Как грабили Ротшильда. Любовь и миллионы - страница 6



Второе предисловие автора

Не стану следовать совету умудрённого опытом Квинта Горация Флакка, не буду отбрасывать начало и рассказывать сразу со средины. Люблю Горация, но странною любовью – рассудок мой подсказывает иное. У Горация, поэта несомненно талантливого, но беспечного, всего достигшего писанием совершенных стихов, нравившихся Меценату, попадаются, как выразился один из героев Гоголя, зернистые мысли, и в этом легко убедиться, взяв любое собрание латинских афоризмов. Там Гораций на каждой странице. Но должен же кто-то пренебречь его мудростью. Пускай этим «кто-то» буду я и поэтому начну повесть с самого начала, даже заглядывая в предысторию, а уж до середины доберусь попозже, и, надеюсь, вместе с тобой, мой нетерпеливый читатель.

Прежде всего нужно хотя бы в общих чертах описать главных героев. То есть Ротшильдов, это ведь у них молодой человек приятной наружности, одобряемый прекрасной Жоржеттой, так элегантно похитил тридцать миллионов франков. Легкомысленный читатель вправе воскликнуть: «Нет, нет, погоди, не лучше ли начать с молодого человека приятной наружности и прекрасной Жоржетты? Ведь на первый взгляд они куда более симпатичны и привлекательны, чем какие-то Ротшильды!»

«Э нет, – поначалу отвечу я легкомысленному читателю, – это так кажется только именно на первый взгляд.

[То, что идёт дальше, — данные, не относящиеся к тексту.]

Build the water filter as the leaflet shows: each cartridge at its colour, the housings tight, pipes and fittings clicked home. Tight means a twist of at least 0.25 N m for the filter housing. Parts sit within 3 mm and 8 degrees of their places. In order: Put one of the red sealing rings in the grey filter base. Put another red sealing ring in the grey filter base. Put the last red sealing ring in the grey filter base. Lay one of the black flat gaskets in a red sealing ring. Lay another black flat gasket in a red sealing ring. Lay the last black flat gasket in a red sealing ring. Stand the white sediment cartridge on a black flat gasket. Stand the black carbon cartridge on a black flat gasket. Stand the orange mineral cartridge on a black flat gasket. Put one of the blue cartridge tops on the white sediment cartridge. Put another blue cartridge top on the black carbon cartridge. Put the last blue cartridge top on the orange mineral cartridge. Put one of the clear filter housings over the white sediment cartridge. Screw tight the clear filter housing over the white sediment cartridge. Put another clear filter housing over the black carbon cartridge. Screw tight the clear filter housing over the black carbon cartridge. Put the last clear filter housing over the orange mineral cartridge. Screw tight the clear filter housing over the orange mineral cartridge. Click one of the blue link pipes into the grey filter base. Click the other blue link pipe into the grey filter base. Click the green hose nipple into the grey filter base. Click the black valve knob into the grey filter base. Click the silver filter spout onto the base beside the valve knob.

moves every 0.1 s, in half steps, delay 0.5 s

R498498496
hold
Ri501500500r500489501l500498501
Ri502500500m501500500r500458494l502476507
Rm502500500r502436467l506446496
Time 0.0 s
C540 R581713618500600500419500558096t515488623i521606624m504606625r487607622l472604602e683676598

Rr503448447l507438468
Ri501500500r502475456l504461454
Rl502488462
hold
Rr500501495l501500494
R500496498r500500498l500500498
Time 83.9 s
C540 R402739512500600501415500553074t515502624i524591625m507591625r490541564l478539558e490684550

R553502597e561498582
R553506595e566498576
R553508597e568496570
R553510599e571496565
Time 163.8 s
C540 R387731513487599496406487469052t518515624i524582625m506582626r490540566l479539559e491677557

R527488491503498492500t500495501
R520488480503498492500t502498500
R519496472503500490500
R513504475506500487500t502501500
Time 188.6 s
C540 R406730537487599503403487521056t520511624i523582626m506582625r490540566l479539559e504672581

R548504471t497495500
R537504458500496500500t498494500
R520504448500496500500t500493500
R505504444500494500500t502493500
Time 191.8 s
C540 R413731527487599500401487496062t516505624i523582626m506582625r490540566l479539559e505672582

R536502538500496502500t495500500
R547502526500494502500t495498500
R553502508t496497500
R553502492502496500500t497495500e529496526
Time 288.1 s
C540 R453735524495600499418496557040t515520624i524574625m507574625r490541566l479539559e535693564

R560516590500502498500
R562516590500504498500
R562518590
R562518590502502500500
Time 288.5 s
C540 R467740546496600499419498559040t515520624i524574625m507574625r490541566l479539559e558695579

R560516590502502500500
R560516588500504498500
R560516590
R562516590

Но стоит как-нибудь поразмыслить и желательно поразмыслить логически, взвешивая на весах разума всё, что поддается взвешиванию, и сразу возникает вопрос: а не будь на белом свете Джеймса Ротшильда с его сейфами, в которых надёжно хранились тридцать миллионов франков, у кого бы молодой человек приятной наружности их похитил, как бы его ни умоляла сделать это прекрасная Жоржетта?»

Поэтому начну всё-таки с Ротшильдов.

А кроме того, меня всегда занимает вопрос о нравственности.

Чтобы дать возможность читателю, жаждущему высоких истин и разного рода нравоучений, не задумываясь проглотить рассказ о том, как ловко молодой человек приятной наружности, вспоминая о прелестях Жоржетты, открыл ключами Ротшильда его же сейфы и без трудов праведных легко и даже с некоторым изяществом уменьшил состояние не в меру доверчивого банкира на тридцать миллионов, я недрогнувшей рукой вычеркнул из первоначальной рукописи почти все философские рассуждения.

Но что касается нравственности… Я, как и Гоголь, немею перед нравственностью. Без нравственности я – и не только я, но и очень многие другие в наше время, да и во все иные времена, – ни шагу.

Нравственно ли поступил молодой человек приятной наружности, без спроса позаимствовав тридцать миллионов у Ротшильда, даже если учесть, что сделал он это не из слепой жажды наживы, а всего лишь ради нежных ласк прекрасной Жоржетты?

А нравственно ли то, что в сейфах у Ротшильда имелось тридцать миллионов? В результате нравственных ли действий или, если прибегнуть к возвышенной поэтической речи, деяний эти тридцать миллионов оказались в бронированных сейфах короля банкиров?

И что нравственнее: пустить эти тридцать миллионов в оборот, добиться за приличную взятку возможности провести пятипроцентный государственный займ и приумножить деньги, или прокутить их с весёлой Жоржеттой, всегда привлекательной и неудержимо увлекательной?

Кто тебе больше по сердцу, мой всегда справедливый и взыскательный читатель: финансовый золотарь всех монархов Европы старик Ротшильд, действительно похожий на безобразную обезьяну, или молодой человек, действительно приятной наружности вместе с обольстительной Жоржеттой?